Meanwhile, the country’s fiscal space is becoming increasingly constrained from multiple directions at once. PWYP Indonesia emphasises that behind the IDR 236.6 trillion in non-tax state revenue (PNBP) from natural resources projected in the 2026 State Budget lies an unresolved fiscal-ecological paradox. These revenues represent an illusion because they are calculated solely based on cash inflows, without ever internalising the costs of ecological destruction, the loss of Indigenous Peoples’ living spaces, and the deterioration of public health. As a result of this distorted fiscal orientation, regions that exploit natural resources continue to be rewarded through Revenue-Sharing Funds (Dana Bagi Hasil/DBH), while regions committed to protecting forests, river basins, and coastal ecosystems are effectively “penalised” with limited fiscal capacity.
This paradox is further aggravated by the central government’s decision to reduce Transfers to Regions (Transfer ke Daerah/TKD) in order to finance centralised programmes such as the Free Nutritious Meals (MBG) programme and other sectoral priorities. Consequently, subnational governments face a double burden: not only are their natural resources depleted and the environmental damage extended beyond administrative boundaries without fair compensation, but their fiscal capacity to restore ecosystems and deliver public services is further weakened as intergovernmental transfers are reduced. The current fiscal regime effectively shifts the burden of environmental restoration and post-mining exit costs onto regional budgets (APBD), while reinforcing an extractivist development model that widens regional inequalities.
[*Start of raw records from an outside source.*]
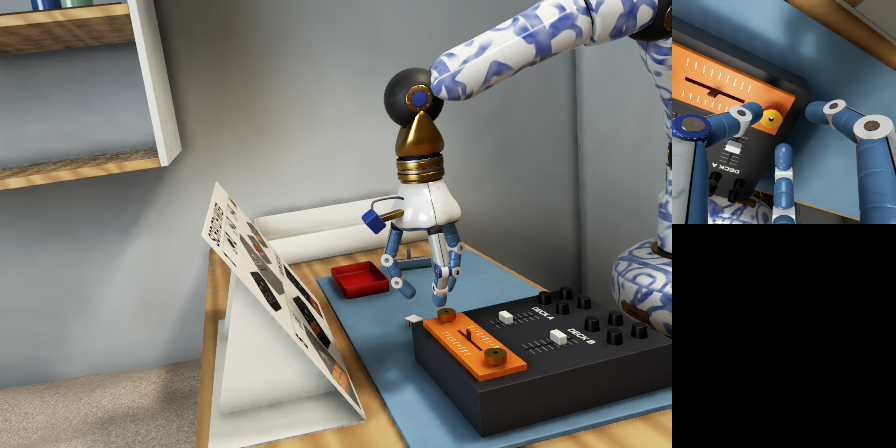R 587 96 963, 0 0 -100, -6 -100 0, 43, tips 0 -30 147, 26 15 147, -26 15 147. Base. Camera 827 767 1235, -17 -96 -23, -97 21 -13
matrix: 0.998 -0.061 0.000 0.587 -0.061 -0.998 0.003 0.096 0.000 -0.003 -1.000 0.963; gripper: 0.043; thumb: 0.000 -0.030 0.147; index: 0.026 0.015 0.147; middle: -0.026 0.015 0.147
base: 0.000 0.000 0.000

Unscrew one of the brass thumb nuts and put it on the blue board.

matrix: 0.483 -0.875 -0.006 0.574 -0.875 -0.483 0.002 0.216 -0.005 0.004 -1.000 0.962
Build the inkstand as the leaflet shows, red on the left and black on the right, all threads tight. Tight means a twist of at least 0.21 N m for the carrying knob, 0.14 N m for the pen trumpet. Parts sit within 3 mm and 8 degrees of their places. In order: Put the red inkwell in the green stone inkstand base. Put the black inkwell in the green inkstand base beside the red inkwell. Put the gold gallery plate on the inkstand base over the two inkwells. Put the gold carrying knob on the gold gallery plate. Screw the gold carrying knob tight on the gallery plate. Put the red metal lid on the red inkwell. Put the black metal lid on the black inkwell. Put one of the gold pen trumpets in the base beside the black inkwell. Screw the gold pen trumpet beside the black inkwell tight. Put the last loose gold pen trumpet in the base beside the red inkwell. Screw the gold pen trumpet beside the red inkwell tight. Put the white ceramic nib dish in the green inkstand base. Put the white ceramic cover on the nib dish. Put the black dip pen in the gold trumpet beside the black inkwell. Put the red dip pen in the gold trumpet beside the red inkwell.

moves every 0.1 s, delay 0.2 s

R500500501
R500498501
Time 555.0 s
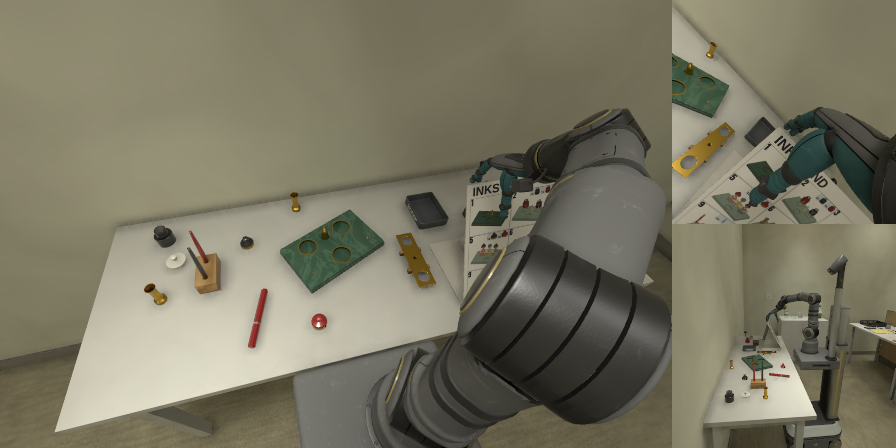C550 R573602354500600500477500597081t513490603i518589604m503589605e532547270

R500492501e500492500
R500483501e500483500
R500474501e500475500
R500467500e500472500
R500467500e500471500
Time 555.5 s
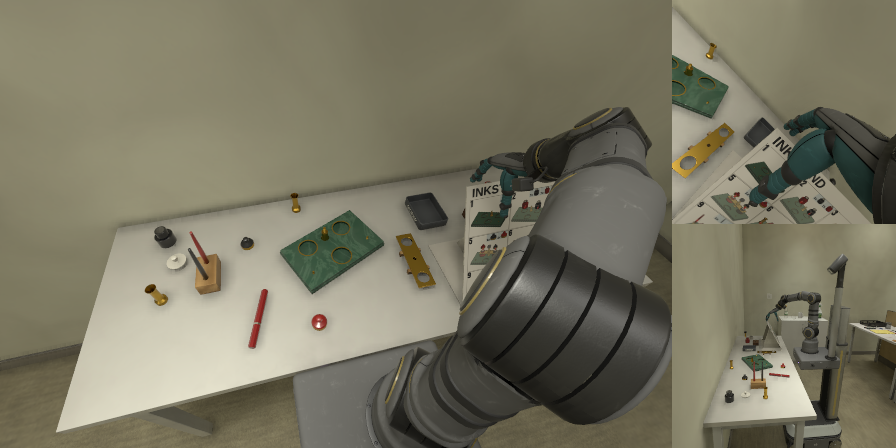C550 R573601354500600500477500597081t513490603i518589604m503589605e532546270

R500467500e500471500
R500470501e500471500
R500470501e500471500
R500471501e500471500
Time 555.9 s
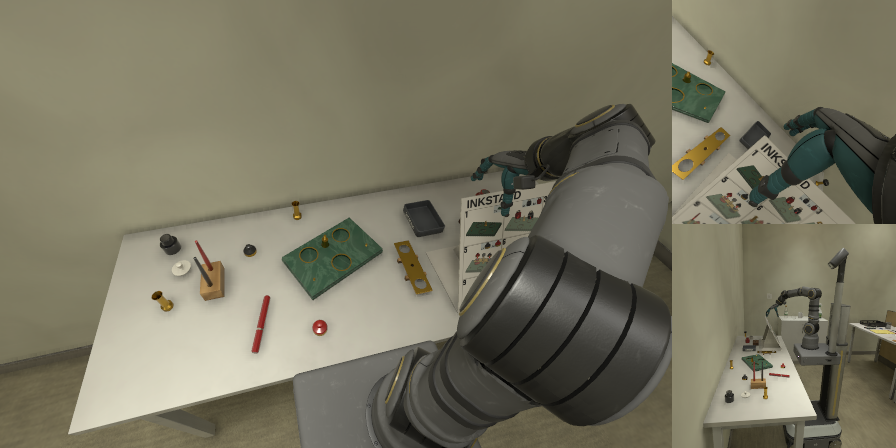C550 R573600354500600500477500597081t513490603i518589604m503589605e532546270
As warned by the Sahita Institute (HINTS), the diversion of the entire IDR 308 trillion in budget efficiency savings to Danantara, Indonesia’s sovereign wealth fund, risks creating a model of state capital accumulation with limited public accountability unless accompanied by a clear development mandate, full portfolio transparency, independent audits, parliamentary oversight, public benefit assessments, and strict safeguards against conflicts of interest. These concerns become even more significant in light of plans to channel up to IDR 500 trillion into downstreaming projects. Therefore, every Danantara investment in downstreaming projects must be subject to measurable development conditions, including the creation of decent jobs, technology transfer, domestic value chain deepening, local procurement, production decarbonisation, protection of affected communities, and the equitable distribution of benefits to both the public and producing regions.
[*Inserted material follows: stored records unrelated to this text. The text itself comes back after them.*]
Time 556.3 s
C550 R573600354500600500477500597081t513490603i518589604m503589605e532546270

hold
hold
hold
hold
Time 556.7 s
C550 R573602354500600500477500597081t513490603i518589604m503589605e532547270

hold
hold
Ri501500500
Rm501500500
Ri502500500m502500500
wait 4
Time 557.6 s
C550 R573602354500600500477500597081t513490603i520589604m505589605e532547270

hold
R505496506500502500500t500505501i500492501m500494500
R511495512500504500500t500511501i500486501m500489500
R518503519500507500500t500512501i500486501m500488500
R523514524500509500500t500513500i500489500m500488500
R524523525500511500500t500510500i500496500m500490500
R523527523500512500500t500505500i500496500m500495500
These fiscal consequences are compounded by already severe regional disparities. Reductions in Transfers to Regions—which serve as the backbone of local fiscal liquidity to finance public services—in order to support Danantara and other national priority programmes further weaken the fiscal capacity of subnational governments. More concerning still, these strategic programmes have yet to demonstrate a meaningful contribution to stimulating regional economic activity. This explains why the 34.3% reduction in infrastructure spending and cuts to regional transfers risk exacerbating already significant disparities in public service provision, with economic growth in Maluku–Papua reaching only 1.44% compared to 5.30% in Java (BPS, 2026).
JOINT CALL
- Restore the constitutionally mandated allocation of 20% of the State Budget (APBN) exclusively for education, and clearly separate the financing of the Free Nutritious Meals (MBG) programme from the education budget. This revision must be completed before the House of Representatives deliberates the 2027 State Budget Bill (RAPBN).
- Introduce a progressive wealth tax on the super-rich and broaden the tax base in a fair and equitable manner, with the objective of increasing Indonesia’s tax ratio to the ASEAN average of 13–15% of GDP, as a concrete instrument for wealth redistribution.
- Ensure full transparency and public accountability of Danantara. The House of Representatives (DPR RI) must summon Danantara’s Board of Directors to an open public hearing within 60 days, mandate regular independent audits, require full disclosure of financial reports, and establish strict prohibitions against conflicts of interest.
- Expand and strengthen social protection for the 142 million people in the aspiring middle class and the 60% of workers employed in the informal sector; halt budget cuts that undermine essential public services; extend BPJS Ketenagakerjaan coverage to informal workers; and implement sectoral minimum wages based on productivity.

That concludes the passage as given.